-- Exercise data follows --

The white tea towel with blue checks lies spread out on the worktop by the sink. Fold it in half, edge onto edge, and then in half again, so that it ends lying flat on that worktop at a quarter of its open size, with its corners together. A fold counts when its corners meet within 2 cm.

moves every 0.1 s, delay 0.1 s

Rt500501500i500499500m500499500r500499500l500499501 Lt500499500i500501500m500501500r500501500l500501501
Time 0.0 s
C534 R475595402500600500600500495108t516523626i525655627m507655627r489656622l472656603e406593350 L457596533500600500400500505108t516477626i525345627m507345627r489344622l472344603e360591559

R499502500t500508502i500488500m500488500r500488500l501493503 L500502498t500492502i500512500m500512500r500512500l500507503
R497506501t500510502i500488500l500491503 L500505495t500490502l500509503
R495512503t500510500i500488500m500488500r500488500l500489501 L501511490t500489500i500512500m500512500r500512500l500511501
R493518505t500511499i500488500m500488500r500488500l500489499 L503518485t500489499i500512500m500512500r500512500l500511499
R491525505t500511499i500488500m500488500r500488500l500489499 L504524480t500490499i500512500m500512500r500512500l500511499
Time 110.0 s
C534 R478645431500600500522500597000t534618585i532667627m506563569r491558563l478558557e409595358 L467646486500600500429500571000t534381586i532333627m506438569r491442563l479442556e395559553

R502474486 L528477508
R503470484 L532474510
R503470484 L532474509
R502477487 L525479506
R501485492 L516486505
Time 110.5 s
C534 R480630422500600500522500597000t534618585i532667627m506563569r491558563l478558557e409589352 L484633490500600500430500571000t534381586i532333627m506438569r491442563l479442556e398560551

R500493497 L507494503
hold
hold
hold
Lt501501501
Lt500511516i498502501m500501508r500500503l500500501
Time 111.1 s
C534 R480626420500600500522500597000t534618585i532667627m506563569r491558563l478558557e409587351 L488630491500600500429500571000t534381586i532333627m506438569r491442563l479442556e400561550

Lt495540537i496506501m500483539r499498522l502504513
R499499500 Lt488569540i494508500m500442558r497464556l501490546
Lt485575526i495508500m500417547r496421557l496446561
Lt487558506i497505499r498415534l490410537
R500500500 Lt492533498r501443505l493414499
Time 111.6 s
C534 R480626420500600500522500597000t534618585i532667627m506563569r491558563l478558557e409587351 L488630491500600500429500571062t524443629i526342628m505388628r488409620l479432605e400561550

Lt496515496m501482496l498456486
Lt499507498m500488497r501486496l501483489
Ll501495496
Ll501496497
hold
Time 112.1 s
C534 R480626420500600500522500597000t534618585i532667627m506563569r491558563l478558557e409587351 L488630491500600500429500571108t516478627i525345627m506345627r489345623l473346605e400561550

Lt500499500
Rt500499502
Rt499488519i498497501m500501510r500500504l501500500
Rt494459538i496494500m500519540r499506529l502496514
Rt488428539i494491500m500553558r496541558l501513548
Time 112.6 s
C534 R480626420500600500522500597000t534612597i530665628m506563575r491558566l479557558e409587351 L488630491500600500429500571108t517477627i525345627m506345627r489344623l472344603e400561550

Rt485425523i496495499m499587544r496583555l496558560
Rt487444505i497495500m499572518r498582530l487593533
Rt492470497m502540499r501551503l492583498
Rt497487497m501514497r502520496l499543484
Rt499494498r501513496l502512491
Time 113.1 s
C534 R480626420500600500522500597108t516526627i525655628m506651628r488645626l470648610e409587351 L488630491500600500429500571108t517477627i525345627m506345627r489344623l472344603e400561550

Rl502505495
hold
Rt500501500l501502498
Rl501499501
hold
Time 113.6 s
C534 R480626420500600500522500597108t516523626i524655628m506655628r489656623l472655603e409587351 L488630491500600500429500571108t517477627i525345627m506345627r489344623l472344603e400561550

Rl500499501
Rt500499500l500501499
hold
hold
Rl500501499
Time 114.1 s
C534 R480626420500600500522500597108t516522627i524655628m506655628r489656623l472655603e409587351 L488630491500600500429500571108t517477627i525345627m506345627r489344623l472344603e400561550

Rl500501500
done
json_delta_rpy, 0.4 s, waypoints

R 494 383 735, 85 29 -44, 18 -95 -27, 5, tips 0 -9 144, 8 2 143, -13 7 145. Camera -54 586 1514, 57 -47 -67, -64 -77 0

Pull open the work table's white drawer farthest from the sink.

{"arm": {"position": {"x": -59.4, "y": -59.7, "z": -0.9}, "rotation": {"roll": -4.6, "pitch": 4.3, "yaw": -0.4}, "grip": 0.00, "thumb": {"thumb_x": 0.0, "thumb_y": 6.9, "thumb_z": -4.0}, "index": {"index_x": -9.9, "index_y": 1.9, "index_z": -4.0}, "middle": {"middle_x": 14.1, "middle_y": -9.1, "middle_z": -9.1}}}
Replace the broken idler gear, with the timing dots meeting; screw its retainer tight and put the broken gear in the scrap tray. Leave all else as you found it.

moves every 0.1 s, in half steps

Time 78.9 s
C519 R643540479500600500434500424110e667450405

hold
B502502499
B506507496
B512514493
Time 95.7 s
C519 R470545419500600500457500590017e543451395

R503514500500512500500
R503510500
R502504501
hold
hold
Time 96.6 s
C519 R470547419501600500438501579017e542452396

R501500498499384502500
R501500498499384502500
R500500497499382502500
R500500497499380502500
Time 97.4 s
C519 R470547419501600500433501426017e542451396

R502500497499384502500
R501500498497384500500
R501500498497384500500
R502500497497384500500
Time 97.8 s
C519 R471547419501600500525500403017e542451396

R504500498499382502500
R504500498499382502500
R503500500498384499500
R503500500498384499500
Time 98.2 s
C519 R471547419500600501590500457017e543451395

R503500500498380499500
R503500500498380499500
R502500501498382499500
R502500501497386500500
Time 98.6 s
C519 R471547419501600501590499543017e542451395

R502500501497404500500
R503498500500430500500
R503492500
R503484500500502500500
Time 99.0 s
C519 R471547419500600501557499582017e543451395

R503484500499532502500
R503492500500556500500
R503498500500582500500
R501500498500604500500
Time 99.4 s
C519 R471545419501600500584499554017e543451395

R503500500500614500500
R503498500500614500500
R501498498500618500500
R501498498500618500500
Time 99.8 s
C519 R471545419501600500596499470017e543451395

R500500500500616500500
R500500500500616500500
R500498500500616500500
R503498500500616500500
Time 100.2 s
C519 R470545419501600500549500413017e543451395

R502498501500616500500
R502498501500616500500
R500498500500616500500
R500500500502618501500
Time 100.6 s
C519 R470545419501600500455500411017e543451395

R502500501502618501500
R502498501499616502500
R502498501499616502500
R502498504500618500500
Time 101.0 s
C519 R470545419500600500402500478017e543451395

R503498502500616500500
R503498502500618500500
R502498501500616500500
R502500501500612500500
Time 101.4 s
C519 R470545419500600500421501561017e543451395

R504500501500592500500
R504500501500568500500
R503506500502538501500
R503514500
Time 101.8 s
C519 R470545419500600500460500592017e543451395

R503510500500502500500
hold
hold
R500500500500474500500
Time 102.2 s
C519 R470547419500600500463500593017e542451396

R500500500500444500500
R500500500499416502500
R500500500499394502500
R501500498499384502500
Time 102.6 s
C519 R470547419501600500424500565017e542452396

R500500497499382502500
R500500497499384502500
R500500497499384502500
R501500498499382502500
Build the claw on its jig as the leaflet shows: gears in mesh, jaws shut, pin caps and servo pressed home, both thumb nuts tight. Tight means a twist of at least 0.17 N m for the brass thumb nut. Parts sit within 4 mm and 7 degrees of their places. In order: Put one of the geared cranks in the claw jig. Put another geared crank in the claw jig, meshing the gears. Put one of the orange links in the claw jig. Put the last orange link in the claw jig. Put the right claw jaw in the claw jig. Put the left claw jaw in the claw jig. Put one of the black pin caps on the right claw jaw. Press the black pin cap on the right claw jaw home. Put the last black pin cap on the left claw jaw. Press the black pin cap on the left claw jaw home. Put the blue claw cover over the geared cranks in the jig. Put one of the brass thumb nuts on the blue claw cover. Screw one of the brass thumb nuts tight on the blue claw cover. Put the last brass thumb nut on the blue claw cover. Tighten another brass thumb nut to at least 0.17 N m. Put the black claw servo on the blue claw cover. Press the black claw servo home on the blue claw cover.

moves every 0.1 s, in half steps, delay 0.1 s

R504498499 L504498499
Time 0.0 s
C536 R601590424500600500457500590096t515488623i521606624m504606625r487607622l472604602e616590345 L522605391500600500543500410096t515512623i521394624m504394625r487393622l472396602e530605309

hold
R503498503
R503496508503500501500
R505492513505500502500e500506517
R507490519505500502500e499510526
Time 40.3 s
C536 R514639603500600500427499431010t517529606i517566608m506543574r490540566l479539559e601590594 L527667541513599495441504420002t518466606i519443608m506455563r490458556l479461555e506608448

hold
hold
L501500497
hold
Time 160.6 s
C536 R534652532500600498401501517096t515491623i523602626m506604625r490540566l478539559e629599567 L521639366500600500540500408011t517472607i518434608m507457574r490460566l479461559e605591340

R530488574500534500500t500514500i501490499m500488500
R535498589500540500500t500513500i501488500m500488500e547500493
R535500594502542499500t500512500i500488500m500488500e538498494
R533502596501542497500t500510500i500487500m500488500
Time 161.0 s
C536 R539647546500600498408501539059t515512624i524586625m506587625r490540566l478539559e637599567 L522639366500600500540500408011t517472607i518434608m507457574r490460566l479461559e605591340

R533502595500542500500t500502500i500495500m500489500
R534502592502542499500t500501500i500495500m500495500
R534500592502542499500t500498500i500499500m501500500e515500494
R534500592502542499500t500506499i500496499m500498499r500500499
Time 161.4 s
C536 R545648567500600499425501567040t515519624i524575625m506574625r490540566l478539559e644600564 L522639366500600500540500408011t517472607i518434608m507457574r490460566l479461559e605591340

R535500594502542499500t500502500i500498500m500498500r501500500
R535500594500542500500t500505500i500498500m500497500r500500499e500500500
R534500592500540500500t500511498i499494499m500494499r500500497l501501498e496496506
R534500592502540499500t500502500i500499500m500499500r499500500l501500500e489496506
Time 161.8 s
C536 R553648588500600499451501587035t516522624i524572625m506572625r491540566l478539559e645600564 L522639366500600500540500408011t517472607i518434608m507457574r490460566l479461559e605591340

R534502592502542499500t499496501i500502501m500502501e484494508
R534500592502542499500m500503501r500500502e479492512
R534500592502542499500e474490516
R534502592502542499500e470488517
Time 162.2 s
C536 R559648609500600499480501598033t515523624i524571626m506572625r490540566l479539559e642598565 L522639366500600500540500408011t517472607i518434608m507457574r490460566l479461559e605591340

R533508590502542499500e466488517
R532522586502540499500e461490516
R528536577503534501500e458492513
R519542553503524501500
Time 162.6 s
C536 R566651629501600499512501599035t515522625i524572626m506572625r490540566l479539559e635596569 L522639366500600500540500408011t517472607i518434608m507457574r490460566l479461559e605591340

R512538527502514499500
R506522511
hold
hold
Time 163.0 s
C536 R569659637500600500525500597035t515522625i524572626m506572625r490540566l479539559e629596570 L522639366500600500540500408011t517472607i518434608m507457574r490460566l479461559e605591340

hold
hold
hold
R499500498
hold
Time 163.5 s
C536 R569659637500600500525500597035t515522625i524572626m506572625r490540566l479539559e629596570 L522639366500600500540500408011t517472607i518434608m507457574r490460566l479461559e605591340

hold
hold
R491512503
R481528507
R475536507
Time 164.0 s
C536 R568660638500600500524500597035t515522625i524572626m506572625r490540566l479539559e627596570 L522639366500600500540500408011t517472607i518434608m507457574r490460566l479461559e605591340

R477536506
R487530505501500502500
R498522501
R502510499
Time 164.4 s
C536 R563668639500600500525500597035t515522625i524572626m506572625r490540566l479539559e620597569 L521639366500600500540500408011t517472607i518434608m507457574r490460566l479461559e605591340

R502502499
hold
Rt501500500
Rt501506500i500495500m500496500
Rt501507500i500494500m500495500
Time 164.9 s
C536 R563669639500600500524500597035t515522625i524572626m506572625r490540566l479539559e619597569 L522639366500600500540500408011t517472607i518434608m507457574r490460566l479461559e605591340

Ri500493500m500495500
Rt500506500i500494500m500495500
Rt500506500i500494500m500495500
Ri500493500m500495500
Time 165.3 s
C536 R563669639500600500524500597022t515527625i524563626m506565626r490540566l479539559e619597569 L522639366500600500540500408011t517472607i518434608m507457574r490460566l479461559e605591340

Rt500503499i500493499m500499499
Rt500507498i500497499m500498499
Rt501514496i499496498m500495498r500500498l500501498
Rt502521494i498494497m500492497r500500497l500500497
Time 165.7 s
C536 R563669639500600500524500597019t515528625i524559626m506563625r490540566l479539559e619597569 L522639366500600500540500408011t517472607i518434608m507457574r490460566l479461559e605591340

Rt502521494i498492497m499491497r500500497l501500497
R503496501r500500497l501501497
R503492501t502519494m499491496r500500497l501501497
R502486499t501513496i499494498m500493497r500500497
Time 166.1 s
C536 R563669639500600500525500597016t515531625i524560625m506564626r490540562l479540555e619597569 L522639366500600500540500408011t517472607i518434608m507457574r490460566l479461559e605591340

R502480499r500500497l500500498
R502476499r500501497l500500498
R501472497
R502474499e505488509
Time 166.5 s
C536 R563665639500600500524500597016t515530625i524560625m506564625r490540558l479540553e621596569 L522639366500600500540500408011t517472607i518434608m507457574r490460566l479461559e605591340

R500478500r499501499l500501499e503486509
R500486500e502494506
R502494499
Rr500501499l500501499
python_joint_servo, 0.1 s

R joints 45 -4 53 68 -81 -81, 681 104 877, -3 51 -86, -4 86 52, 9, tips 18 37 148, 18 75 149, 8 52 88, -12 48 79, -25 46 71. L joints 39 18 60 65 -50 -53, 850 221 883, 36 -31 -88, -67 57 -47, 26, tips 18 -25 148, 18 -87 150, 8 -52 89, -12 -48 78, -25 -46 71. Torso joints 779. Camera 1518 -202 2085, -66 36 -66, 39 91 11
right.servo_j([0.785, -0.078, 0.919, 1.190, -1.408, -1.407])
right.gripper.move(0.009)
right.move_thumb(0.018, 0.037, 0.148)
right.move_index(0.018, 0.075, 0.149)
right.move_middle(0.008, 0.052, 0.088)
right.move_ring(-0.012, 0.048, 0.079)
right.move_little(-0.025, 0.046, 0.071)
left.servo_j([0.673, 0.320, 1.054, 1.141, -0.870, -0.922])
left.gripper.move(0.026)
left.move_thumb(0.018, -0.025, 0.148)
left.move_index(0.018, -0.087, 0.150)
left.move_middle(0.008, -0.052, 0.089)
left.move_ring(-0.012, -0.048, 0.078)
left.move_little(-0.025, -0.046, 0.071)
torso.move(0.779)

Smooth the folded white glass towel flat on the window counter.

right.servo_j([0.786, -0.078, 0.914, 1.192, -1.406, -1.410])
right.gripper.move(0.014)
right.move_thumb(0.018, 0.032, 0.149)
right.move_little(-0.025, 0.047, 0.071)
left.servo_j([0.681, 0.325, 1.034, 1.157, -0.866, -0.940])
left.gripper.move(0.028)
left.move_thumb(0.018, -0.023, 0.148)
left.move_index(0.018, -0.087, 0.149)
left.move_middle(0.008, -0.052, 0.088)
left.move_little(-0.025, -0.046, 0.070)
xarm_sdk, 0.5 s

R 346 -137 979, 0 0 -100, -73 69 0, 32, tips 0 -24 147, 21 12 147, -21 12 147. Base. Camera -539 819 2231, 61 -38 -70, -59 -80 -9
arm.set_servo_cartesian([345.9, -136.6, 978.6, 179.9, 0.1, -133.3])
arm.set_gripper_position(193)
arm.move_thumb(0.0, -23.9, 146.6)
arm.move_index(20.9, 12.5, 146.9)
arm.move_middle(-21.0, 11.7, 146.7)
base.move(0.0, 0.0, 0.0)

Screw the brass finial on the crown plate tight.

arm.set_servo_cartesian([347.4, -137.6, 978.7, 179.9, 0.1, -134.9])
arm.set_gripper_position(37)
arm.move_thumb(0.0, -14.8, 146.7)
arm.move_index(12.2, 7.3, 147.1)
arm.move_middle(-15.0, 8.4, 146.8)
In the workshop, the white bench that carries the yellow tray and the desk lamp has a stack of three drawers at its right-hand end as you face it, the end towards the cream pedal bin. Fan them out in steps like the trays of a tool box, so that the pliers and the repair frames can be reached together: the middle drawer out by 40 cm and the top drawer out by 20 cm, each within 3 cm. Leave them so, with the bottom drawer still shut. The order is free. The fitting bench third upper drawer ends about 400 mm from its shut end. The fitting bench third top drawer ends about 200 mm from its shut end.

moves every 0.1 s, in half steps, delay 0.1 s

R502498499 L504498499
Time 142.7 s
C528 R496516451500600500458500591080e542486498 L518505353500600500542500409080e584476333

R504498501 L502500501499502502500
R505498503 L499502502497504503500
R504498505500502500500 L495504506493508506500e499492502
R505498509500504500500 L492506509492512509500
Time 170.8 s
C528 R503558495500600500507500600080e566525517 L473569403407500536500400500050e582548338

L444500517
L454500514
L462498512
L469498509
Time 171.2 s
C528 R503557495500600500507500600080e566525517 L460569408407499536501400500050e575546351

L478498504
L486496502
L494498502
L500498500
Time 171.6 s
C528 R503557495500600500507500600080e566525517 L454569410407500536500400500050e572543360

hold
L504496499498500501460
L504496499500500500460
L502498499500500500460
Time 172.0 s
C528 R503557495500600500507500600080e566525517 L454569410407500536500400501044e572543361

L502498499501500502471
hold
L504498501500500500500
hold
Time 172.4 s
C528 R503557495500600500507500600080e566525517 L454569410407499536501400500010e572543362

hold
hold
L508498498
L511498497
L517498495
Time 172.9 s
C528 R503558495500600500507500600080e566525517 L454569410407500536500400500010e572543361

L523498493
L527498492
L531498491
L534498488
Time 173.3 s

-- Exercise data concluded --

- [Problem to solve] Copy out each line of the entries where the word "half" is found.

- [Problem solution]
The white tea towel with blue checks lies spread out on the worktop by the sink. Fold it in half, edge onto edge, and then in half again, so that it ends lying flat on that worktop at a quarter of its open size, with its corners together. A fold counts when its corners meet within 2 cm.
moves every 0.1 s, in half steps
moves every 0.1 s, in half steps, delay 0.1 s
moves every 0.1 s, in half steps, delay 0.1 s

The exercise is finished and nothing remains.